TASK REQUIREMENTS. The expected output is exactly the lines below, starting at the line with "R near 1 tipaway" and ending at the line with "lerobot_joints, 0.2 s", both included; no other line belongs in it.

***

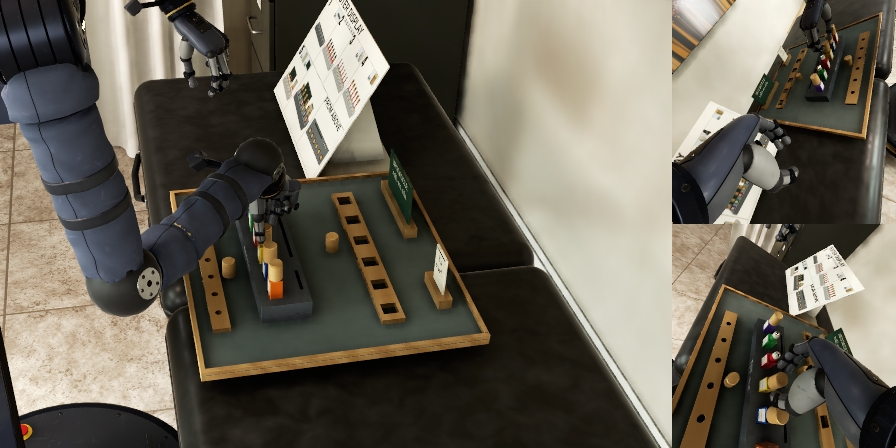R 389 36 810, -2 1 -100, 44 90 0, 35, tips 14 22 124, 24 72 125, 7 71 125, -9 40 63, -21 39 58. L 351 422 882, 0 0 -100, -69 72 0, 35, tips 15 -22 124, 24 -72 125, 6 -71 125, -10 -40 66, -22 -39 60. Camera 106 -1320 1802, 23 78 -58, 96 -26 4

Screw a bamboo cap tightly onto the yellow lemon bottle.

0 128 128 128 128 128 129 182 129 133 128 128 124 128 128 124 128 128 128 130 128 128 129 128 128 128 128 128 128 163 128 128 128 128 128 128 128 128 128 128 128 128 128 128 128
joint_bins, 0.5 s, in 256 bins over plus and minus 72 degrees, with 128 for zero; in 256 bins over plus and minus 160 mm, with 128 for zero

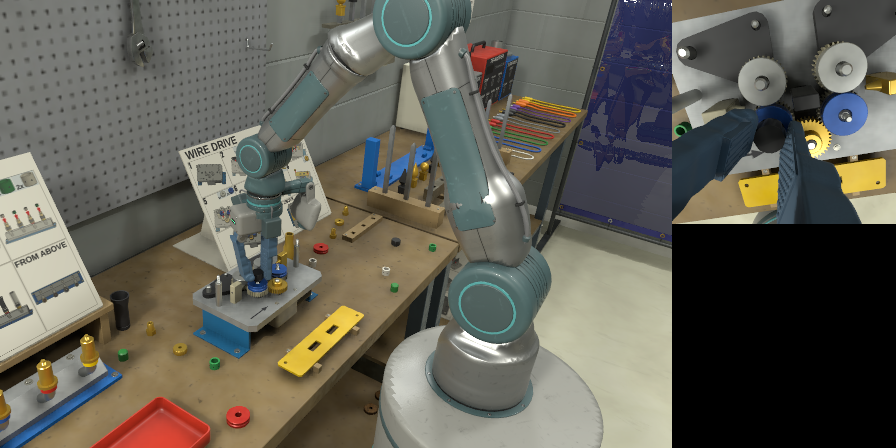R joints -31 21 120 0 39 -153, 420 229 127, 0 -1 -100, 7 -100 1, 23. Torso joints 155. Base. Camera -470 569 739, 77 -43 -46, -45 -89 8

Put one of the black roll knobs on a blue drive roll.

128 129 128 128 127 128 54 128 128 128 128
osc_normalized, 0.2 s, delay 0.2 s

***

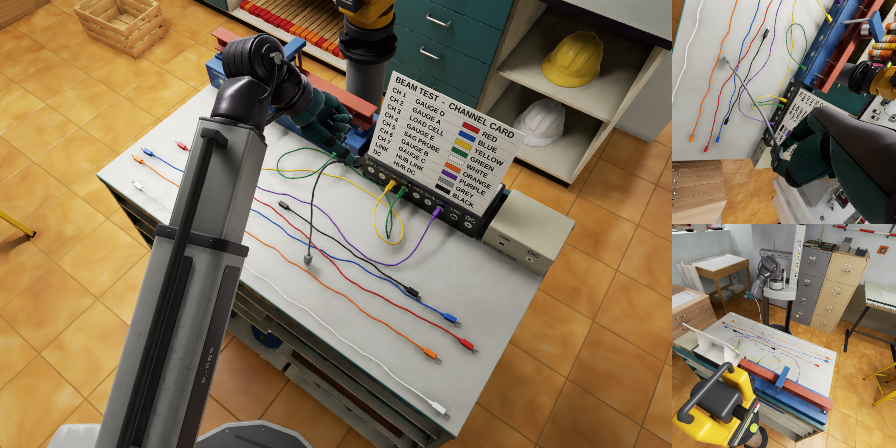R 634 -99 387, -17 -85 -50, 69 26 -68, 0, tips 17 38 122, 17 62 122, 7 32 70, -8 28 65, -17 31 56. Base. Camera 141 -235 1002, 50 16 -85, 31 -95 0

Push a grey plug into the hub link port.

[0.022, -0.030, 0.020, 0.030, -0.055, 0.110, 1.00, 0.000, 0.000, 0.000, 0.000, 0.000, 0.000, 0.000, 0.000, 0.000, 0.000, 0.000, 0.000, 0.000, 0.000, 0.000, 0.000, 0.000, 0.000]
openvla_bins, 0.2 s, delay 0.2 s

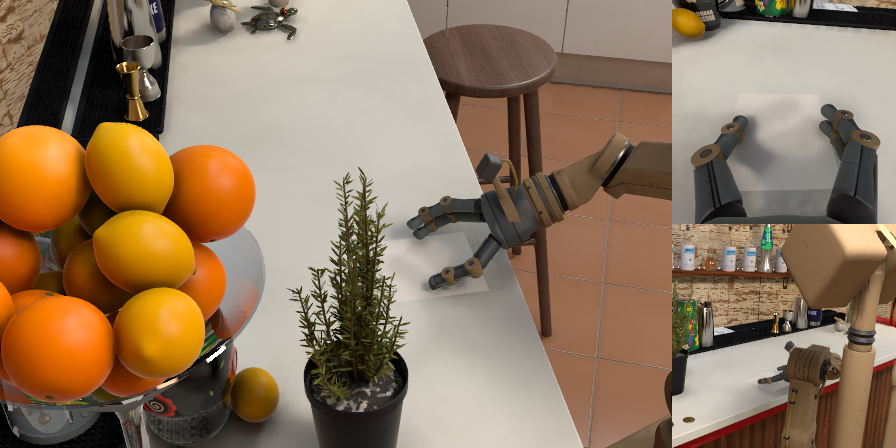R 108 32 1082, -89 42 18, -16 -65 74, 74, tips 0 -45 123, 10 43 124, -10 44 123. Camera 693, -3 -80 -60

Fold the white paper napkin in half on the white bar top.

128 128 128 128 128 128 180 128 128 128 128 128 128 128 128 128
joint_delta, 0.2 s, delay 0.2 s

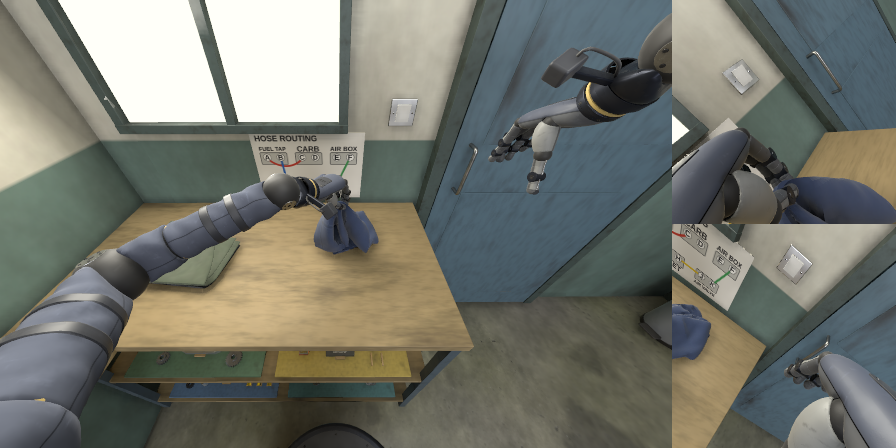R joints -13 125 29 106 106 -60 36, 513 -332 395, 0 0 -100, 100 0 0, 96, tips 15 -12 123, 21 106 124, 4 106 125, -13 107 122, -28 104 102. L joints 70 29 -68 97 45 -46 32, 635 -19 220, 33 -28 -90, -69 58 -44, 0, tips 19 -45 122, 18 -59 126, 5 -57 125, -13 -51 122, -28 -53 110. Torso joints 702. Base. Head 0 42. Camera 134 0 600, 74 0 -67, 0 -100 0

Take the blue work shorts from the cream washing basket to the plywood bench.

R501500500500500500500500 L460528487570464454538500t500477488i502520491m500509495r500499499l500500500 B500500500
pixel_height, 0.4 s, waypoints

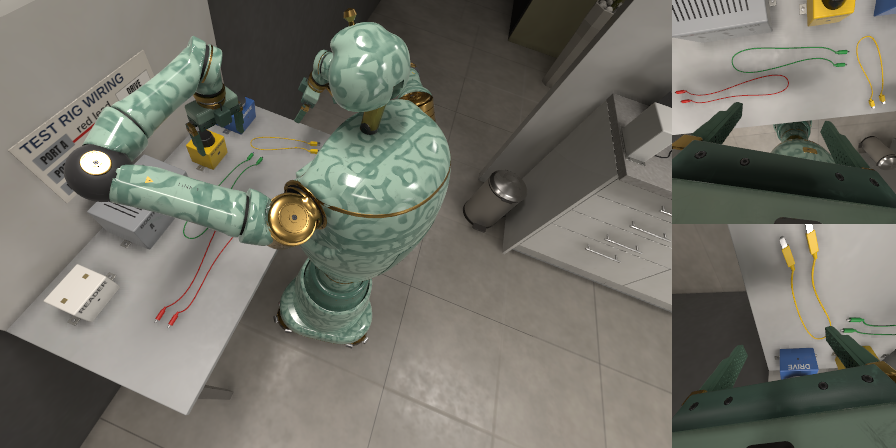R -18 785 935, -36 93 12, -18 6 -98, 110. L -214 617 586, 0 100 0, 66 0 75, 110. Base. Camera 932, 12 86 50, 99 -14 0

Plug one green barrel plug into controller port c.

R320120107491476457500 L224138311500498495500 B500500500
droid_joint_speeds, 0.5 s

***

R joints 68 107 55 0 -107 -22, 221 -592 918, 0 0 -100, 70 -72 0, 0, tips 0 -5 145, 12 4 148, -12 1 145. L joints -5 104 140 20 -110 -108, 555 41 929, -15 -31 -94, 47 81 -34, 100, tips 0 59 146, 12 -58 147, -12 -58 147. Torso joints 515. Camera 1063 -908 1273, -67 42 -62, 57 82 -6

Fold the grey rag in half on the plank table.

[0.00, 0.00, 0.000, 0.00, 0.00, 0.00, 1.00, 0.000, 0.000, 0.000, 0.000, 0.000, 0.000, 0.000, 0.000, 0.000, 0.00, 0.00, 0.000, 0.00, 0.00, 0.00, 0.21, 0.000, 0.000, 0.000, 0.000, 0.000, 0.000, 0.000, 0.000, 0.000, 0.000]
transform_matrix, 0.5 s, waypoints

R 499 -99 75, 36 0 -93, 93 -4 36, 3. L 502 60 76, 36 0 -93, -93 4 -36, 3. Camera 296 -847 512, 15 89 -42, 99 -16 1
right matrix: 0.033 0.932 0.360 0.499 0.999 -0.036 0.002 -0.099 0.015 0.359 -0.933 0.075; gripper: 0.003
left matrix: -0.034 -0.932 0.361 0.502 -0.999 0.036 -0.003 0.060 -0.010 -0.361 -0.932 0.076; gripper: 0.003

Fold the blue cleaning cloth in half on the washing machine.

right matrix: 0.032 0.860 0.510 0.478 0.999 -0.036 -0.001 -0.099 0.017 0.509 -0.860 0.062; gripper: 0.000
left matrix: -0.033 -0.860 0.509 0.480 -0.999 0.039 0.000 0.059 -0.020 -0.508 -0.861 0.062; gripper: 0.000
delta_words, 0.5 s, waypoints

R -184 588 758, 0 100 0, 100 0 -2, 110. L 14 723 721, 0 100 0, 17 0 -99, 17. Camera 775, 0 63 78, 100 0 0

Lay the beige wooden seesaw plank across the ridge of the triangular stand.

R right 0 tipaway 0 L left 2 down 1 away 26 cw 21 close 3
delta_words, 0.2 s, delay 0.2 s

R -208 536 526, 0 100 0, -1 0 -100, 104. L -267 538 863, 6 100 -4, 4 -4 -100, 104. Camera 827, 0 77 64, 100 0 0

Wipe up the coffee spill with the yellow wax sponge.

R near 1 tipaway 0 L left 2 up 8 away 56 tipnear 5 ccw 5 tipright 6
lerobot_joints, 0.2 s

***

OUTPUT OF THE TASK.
R near 1 tipaway 0 L left 2 up 8 away 56 tipnear 5 ccw 5 tipright 6
lerobot_joints, 0.2 s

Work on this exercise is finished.